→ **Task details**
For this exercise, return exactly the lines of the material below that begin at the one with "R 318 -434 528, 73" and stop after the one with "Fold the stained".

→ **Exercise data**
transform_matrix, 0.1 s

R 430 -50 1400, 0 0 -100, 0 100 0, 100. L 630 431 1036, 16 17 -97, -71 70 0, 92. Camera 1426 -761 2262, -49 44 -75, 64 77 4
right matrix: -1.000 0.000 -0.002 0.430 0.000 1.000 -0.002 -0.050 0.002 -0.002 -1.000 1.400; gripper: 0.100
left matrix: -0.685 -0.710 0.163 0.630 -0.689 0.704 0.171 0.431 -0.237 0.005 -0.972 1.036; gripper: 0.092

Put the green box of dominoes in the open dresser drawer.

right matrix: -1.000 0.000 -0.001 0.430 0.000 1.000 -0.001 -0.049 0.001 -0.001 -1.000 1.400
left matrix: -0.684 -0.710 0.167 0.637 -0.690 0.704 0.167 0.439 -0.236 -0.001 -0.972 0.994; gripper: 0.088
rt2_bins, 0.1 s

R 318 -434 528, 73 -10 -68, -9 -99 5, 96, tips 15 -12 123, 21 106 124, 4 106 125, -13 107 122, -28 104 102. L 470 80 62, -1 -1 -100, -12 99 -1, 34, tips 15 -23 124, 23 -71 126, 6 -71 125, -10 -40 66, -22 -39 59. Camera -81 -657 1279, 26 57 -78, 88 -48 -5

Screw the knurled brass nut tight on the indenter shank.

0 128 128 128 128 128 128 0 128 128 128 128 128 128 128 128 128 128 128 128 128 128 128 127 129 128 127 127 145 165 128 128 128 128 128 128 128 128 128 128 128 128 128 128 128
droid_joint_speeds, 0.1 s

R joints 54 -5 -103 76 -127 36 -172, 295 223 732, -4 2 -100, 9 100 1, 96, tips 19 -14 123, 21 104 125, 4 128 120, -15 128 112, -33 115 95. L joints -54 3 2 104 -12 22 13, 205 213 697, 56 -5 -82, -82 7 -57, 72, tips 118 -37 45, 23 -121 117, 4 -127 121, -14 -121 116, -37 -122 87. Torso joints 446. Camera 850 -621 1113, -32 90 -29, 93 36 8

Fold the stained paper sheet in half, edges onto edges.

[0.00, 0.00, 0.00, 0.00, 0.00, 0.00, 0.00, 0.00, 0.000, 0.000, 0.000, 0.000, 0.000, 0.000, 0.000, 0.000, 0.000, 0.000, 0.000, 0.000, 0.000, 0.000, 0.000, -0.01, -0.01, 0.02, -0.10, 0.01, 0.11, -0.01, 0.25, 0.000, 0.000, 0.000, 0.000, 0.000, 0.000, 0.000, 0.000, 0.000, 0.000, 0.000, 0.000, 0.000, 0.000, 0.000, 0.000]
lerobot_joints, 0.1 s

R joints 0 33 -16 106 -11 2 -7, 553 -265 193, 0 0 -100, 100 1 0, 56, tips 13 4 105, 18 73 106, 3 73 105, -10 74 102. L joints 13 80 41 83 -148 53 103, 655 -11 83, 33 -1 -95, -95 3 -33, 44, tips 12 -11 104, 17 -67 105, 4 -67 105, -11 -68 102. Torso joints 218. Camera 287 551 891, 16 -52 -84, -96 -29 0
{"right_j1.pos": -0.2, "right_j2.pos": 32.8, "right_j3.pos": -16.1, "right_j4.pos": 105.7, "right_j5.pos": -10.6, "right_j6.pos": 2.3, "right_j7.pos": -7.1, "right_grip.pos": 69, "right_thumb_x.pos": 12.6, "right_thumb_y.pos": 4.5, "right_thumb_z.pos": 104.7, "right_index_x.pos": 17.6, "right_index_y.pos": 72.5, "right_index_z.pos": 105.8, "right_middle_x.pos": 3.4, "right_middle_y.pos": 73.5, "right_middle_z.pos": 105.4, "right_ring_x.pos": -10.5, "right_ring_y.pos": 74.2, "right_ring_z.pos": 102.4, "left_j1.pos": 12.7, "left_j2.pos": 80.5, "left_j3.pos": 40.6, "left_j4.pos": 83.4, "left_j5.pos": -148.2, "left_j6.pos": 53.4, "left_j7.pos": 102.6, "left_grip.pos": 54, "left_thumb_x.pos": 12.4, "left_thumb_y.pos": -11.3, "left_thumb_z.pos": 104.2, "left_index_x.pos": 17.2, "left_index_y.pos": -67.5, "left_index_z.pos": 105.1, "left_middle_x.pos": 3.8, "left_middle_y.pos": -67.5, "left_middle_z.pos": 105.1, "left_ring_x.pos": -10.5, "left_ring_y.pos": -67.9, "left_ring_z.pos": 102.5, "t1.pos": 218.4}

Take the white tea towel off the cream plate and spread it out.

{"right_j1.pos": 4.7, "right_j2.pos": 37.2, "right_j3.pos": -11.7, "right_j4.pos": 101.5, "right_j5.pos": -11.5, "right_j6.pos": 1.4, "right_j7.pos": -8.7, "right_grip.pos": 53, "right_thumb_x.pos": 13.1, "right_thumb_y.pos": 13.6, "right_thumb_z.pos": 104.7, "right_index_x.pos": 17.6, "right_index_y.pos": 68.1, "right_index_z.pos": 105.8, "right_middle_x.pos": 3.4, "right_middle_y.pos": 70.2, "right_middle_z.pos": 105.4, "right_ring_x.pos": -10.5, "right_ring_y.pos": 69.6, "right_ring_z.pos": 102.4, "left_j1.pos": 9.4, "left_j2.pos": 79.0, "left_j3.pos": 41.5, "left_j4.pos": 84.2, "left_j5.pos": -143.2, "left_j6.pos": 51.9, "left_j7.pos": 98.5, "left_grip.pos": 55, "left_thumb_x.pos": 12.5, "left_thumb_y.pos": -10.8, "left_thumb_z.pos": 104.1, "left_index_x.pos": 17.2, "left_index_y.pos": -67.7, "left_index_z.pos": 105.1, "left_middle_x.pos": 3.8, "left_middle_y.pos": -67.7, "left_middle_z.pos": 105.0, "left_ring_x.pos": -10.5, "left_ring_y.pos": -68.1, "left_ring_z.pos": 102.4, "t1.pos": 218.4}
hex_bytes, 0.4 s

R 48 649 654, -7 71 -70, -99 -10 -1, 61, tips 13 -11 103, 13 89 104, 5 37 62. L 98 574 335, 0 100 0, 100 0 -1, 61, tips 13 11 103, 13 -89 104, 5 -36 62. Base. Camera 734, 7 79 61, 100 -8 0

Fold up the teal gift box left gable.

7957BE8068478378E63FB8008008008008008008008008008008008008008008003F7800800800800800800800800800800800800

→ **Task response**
R 318 -434 528, 73 -10 -68, -9 -99 5, 96, tips 15 -12 123, 21 106 124, 4 106 125, -13 107 122, -28 104 102. L 470 80 62, -1 -1 -100, -12 99 -1, 34, tips 15 -23 124, 23 -71 126, 6 -71 125, -10 -40 66, -22 -39 59. Camera -81 -657 1279, 26 57 -78, 88 -48 -5

Screw the knurled brass nut tight on the indenter shank.

0 128 128 128 128 128 128 0 128 128 128 128 128 128 128 128 128 128 128 128 128 128 128 127 129 128 127 127 145 165 128 128 128 128 128 128 128 128 128 128 128 128 128 128 128
droid_joint_speeds, 0.1 s

R joints 54 -5 -103 76 -127 36 -172, 295 223 732, -4 2 -100, 9 100 1, 96, tips 19 -14 123, 21 104 125, 4 128 120, -15 128 112, -33 115 95. L joints -54 3 2 104 -12 22 13, 205 213 697, 56 -5 -82, -82 7 -57, 72, tips 118 -37 45, 23 -121 117, 4 -127 121, -14 -121 116, -37 -122 87. Torso joints 446. Camera 850 -621 1113, -32 90 -29, 93 36 8

Fold the stained paper sheet in half, edges onto edges.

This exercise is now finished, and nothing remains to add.